I like Fairhaven too.
I’ve unfairly drawn an unflattering picture in black and white. It’s a very pleasant town and I’ve been very comfortable in my little cottage.
I’ll post better pictures later and leave it at that.
Here’s an excerpt from Frats and Cats:
“For just a brief moment, my attention shifted from the drone of Mrs. Jensen’s monotone recitation of roll call to the buzzing of a horsefly that landed just inches from my Civics textbook. I was fascinated by his size. He was a fat old sucker. And he just laid back and looked at me.
“Harvey Morris?” As luck would have it Mrs. Jensen called my name just as I was pushing my textbook over the head of the fat horsefly. The book dropped right off my desk.
“Here!” I answered an octave higher than usual.
“I think we all noticed that you were, Mr. Morris.”
Giggles erupted behind me as I sunk lower into my chair with that damned horsefly still sitting in the same place, daring me into action again. I picked up my textbook and looked at the floor.
The horsefly finally made his way back through the classroom window closest to me. It was slightly cranked open like it always was with a moss covered oak branch on the other side. The temperature inside the classroom was maybe two degrees cooler than the 85 degree temp outside. My shirt clung to my body. I felt like I was bathed in sweat and continually wiped my hands on my pants just so my pencil wouldn’t slip through my fingers. There were a/c units in some of the classrooms at Upperline High School but not that one.

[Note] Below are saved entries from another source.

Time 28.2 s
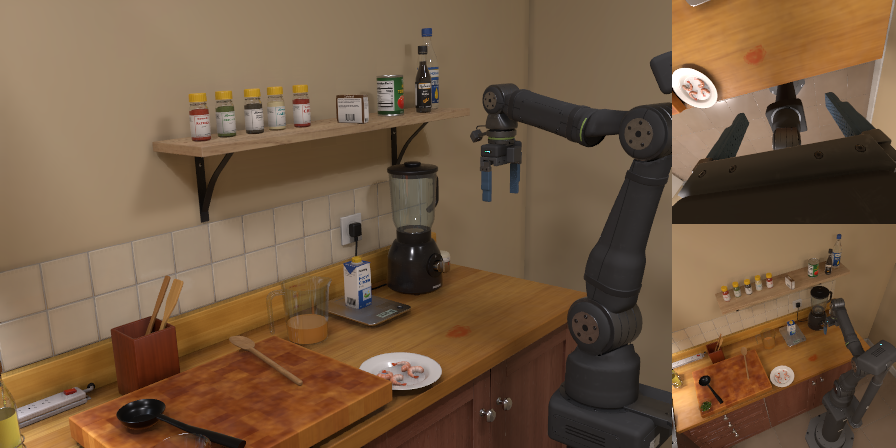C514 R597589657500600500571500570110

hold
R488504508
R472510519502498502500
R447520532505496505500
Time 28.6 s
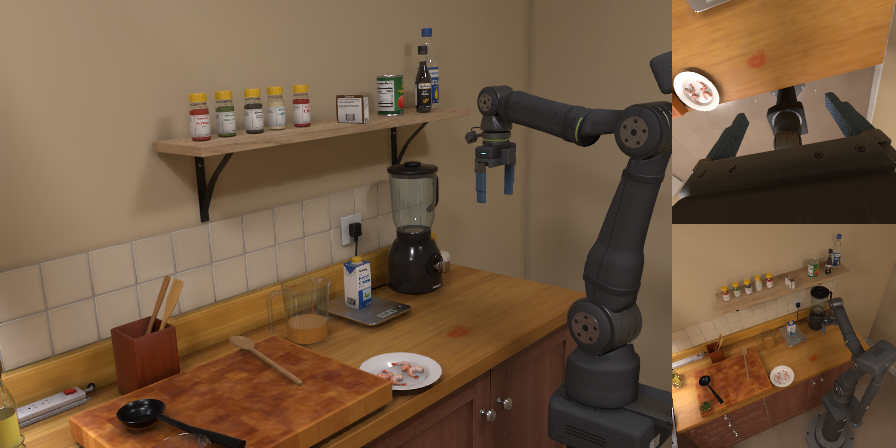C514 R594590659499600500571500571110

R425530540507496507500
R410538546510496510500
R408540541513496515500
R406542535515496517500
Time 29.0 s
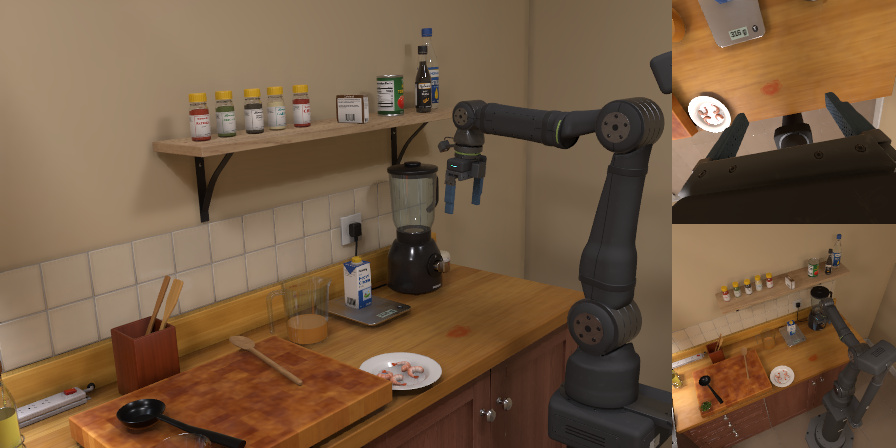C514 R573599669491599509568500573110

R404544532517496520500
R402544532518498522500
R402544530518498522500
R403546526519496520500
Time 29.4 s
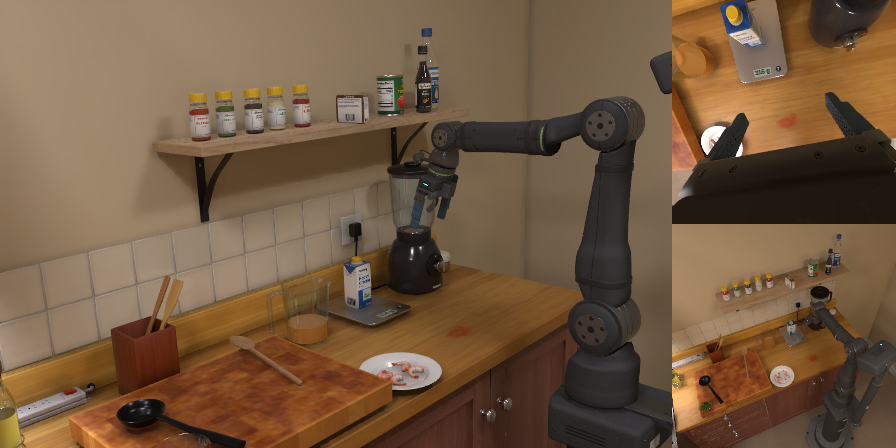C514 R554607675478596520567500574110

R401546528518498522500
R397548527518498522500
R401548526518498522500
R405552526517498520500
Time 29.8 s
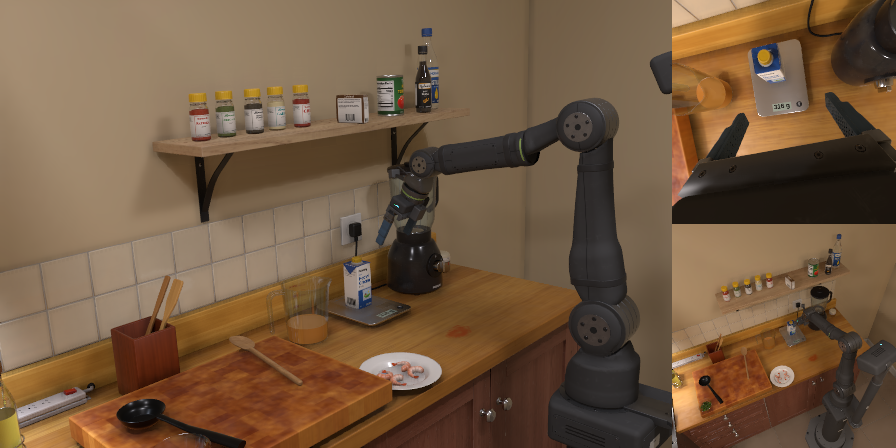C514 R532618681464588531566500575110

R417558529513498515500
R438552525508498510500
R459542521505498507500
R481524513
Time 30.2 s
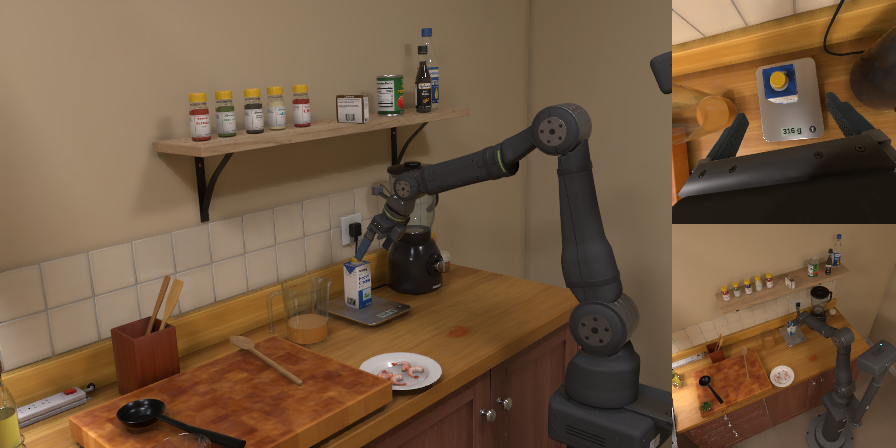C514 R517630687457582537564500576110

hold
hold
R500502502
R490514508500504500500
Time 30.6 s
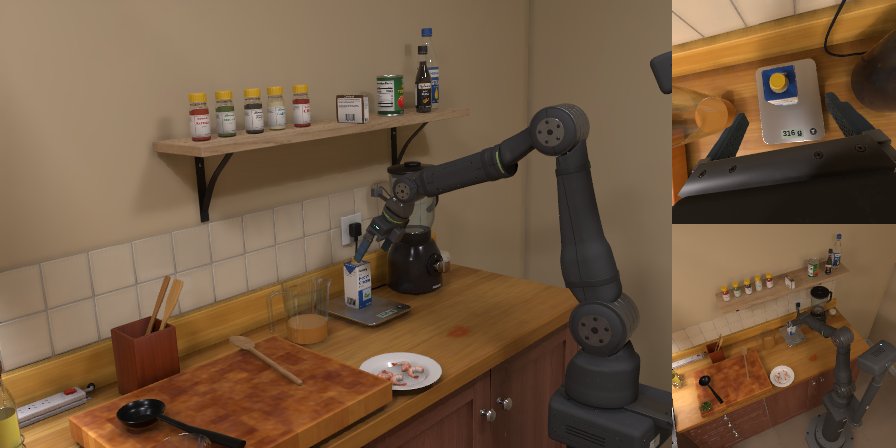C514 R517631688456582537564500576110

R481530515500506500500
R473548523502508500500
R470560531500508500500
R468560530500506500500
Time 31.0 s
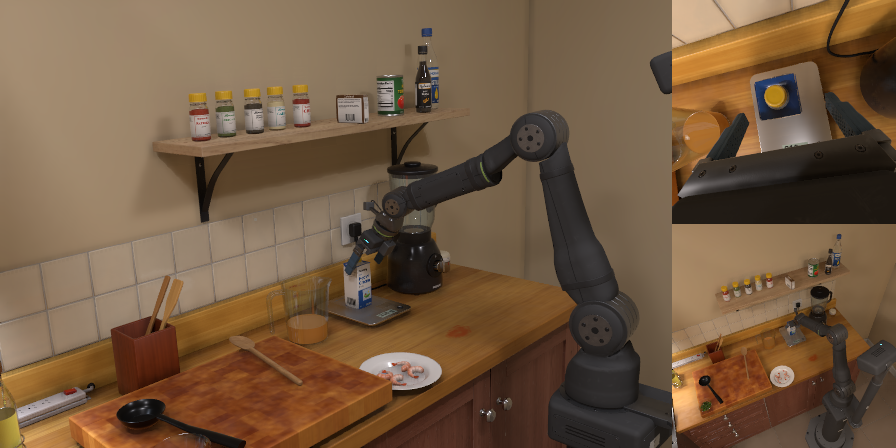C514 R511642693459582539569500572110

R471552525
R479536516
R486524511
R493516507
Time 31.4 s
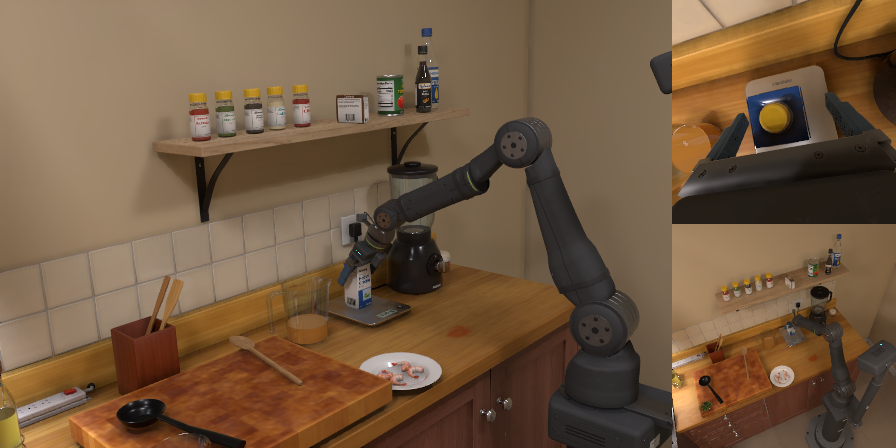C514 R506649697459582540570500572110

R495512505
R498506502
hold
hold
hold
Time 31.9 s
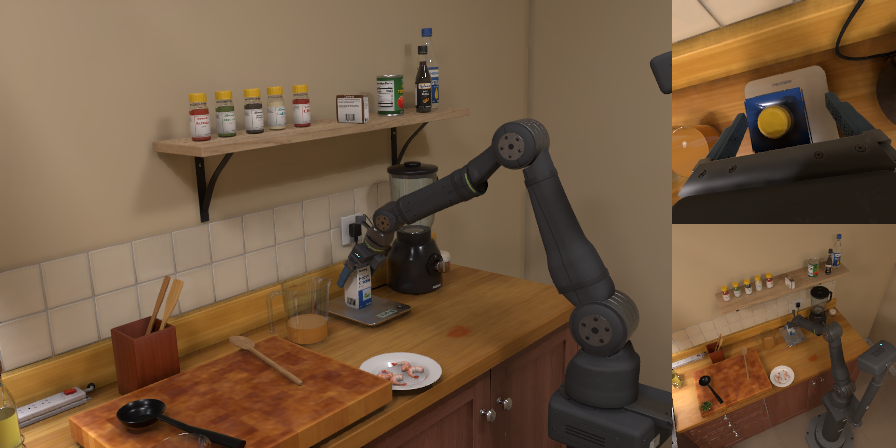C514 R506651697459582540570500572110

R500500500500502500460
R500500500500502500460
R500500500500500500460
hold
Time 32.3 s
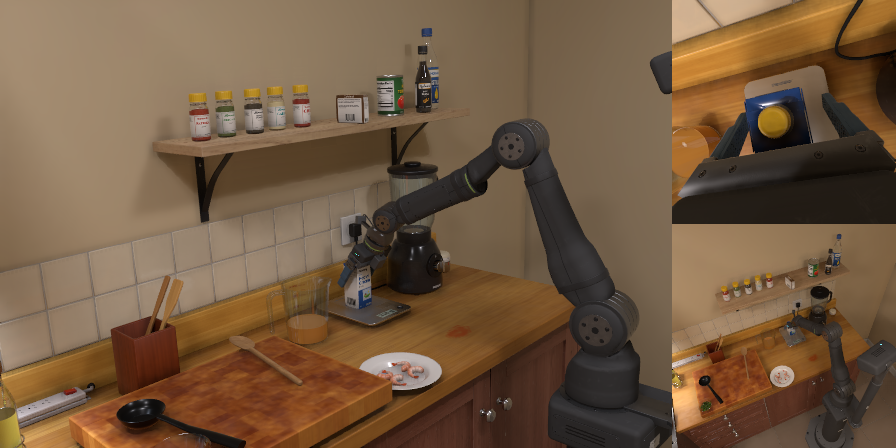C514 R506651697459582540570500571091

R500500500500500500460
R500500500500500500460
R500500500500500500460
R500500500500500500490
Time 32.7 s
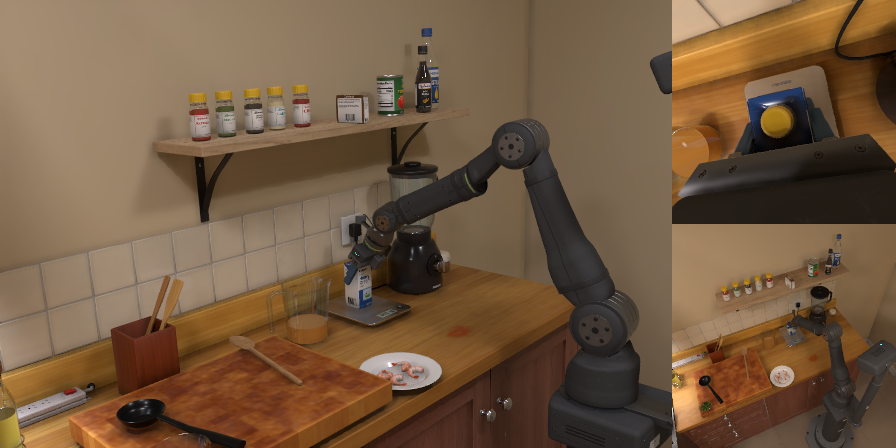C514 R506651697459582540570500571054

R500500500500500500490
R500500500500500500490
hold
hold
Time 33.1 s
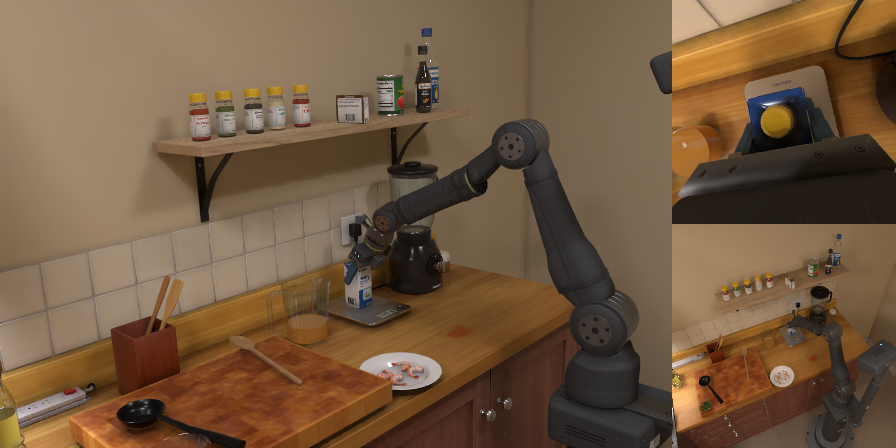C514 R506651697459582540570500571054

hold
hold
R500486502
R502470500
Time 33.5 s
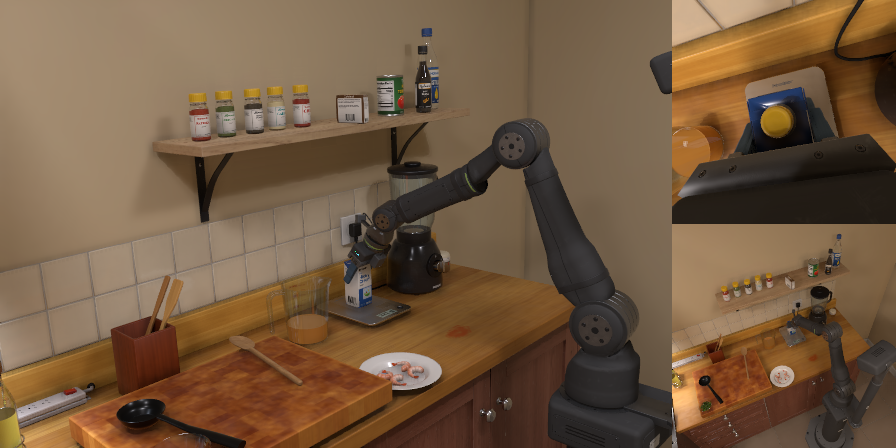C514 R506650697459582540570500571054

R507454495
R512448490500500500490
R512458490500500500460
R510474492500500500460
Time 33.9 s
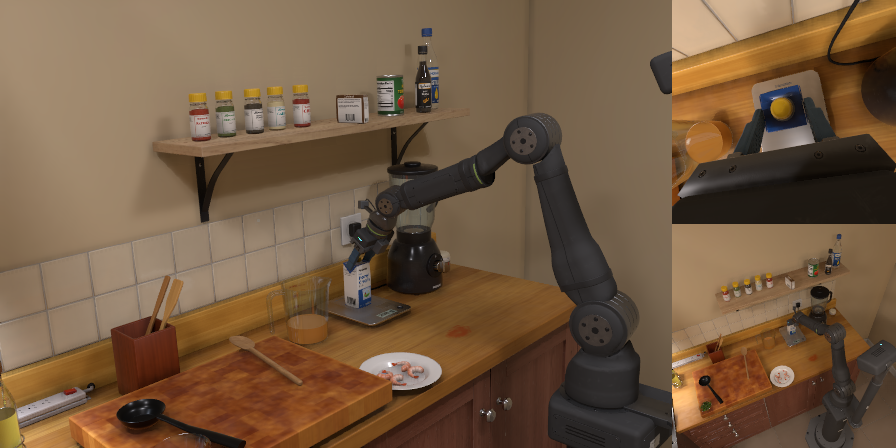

Truth be told, Upperline High School could barely afford to be open. It was the worst high school in New Orleans. Actually, it was the worst high school anywhere. Even the national secondary school listing for Upperline stated that “based on test scores, dropout rates, and socioeconomic status of the students, Upperline High School is one of the worst schools in the country.”
Sitting in my desk on the 6th day of May in 1971, I was one of the many socioeconomically and educationally impaired students in Mrs. Jensen’s Civics class to answer the roll call. That’s me. Harvey Morris … better known as R.V. Morris, a nickname given to me by my older brother Stan.
Needless to say, I learned very little throughout my high school years other than “how to leave in the middle of the day and not be missed” or “how to avoid being beat up by using the right exit doors”. I could have chosen to study “illegal habits that could get you killed or at the very least, arrested” but stuck with the basics instead.
I wasn’t a stellar student, not by any stretch of the imagination. I wasn’t on any superlative list and not really known for any particular great accomplishments. In fact, the only notable thing that I ever did prior to my senior year didn’t even happen at Upperline. It happened in the sixth grade at Lafayette Elementary School. The school held a talent show on a stage that was set up on the playground. For some unknown reason, my mother signed me up to perform in a clown costume, playing the ukulele while singing Dean Martin’s That’s Amore while Peggy Marchelli did a ballet dance around me in a tutu. The judge and MC that night was Dick Van Dyke who worked at the local WDSU TV station before he became THE Dick Van Dyke. Peggy Marchelli and I came in 24th out of 25. Johnny Kushner’s tuba came in 25th.
Some of my Upperline classmates who were also classmates with me at Lafayette remember the talent show well and would often serenade me with That’s Amore in the cafeteria. Thank you, Mom.
There were two entrances into Upperline High School. One was on the Joseph Street side and the other was on Nashville Avenue. Students who used the Joseph Street side were known as “frats”. Frats wore weejuns (Penny loafers), had button down collars (usually madras) and listened to John Fred and The Playboys at The Valencia Club on Saturday nights.
The Nashville side was where the “cats” or “hoods” parked their ’57 Chevys. Greased down hair for guys and teased up hair about the size of a basketball held in place by lots of hair spray for the girls. They typically spent their weekends at the LaPlace Drag Strip.”